Global Lessons: International Cases of Chaotic Decisions
Ghana is not alone in facing the fallout from rushed or poorly deliberated policymaking. Around the world, abrupt decisions and chaotic governance have left lasting scars on economies and businesses.
In the United Kingdom, the Brexit referendum of 2016 is a stark example. The vote was rushed, held without a clear national strategy or sufficient public education, and plunged businesses into years of uncertainty. Analysts estimate the country lost an estimated £100 billion in annual GDP growth potential, while labor shortages in agriculture, transport, and healthcare added to the strain, and trade with the EU became fraught with disruption.
India’s sudden demonetisation in 2016 offers another cautionary tale. Overnight, 85% of currency in circulation was invalidated, sending the economy into immediate chaos. Small businesses, particularly those dependent on cash, collapsed, while millions of informal workers went weeks without wages, exposing how abrupt policy shifts can devastate livelihoods.
Sri Lanka experienced a different but equally devastating scenario between 2019 and 2021. Massive, unplanned tax cuts during political turbulence caused government revenue to plunge by more than 30% in a single year. The state could no longer service its debt, triggering the economic collapse of 2022. Businesses struggled with fuel shortages, soaring inflation, and a rapidly depreciating currency, and the human cost of decisions made without parliamentary consensus or a coherent fiscal strategy.
Even Brazil faced the consequences of political chaos during the COVID-19 pandemic.
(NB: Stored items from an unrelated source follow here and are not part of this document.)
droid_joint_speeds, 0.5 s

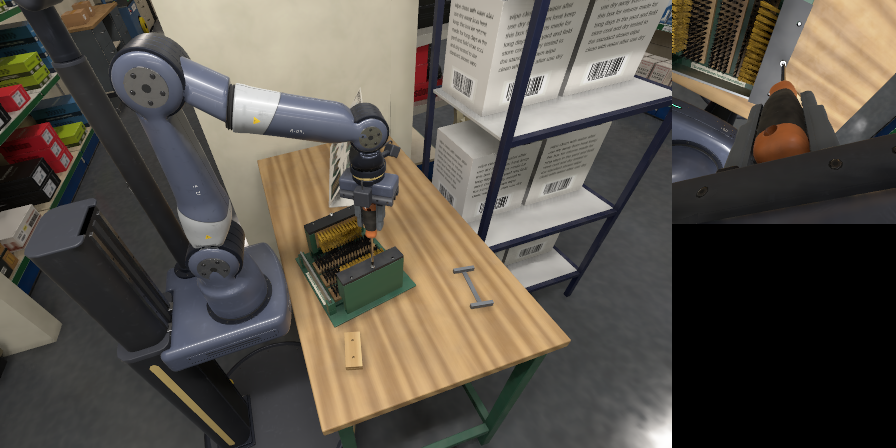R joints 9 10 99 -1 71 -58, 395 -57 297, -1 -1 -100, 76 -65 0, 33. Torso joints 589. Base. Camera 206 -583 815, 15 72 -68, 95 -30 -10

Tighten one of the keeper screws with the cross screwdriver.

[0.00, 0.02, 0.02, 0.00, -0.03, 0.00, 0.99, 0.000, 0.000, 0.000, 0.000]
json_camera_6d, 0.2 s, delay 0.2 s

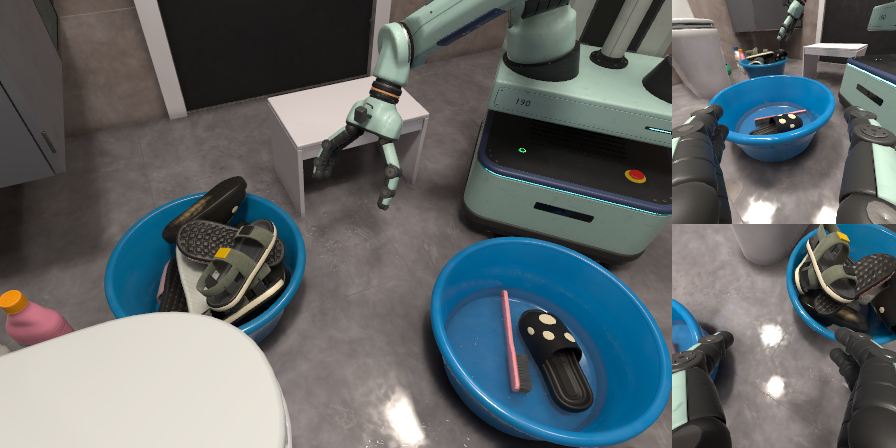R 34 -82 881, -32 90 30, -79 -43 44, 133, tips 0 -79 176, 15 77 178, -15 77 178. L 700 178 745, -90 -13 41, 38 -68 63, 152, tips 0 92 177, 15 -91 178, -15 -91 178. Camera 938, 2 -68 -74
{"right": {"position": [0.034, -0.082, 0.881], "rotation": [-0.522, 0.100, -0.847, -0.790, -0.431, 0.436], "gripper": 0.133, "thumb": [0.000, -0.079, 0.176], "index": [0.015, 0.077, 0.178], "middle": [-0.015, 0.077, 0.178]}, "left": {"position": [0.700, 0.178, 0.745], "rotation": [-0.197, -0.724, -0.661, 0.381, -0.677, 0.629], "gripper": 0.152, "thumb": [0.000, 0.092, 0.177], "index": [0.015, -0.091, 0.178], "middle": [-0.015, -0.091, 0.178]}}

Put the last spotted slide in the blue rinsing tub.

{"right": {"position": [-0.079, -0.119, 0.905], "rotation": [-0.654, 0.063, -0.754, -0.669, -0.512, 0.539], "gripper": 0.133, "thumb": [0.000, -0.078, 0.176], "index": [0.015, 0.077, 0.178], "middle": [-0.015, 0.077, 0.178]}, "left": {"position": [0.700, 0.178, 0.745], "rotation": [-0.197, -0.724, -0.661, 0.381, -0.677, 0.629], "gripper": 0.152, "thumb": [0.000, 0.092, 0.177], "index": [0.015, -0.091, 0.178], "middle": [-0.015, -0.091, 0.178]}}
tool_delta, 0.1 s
Infighting between the presidency, state governors, and Congress produced contradictory regulations, creating widespread confusion for businesses, disrupting supply chains, and eroding confidence across multiple sectors.
These international examples highlight a simple but powerful truth: when policies are rushed, chaotic, or driven by politics rather than careful evidence, the consequences are not just figures on a balance sheet. They are the livelihoods of workers disrupted, small businesses closing their doors, and countless opportunities lost for families, entrepreneurs, and communities.
The Way Forward
At the heart of these frustrations lies a deeper reality: Parliament’s behavior directly shapes the economic landscape and the daily decisions of businesses, investors, and taxpayers. When law-making is grounded in stability, debate, and evidence, fiscal discipline strengthens. When marred by chaos, rushed decision-making, and partisanship, the cost is carried by businesses, taxpayers, and the national purse.
Every poorly scrutinized loan adds to future tax burdens. Every rushed levy erodes compliance and undermines the digital economy. Every abrupt policy reversal weakens investor trust. Every contested budget session introduces uncertainty into business forecasting.
Entrepreneurs, manufacturers, digital innovators, and traders are not just watching from the sidelines; they are feeling the impact in their daily lives, from shrinking profits to delayed projects and uncertain futures.
Across the country, the message is becoming impossible to ignore: business leaders, analysts, MPs, and ordinary citizens alike are calling on Parliament to step back from chaos, work together, and base decisions on evidence rather than politics. A stable legislature is more than a democratic ideal; it is a lifeline for businesses, a safeguard for jobs, and a cornerstone for Ghana’s economic growth.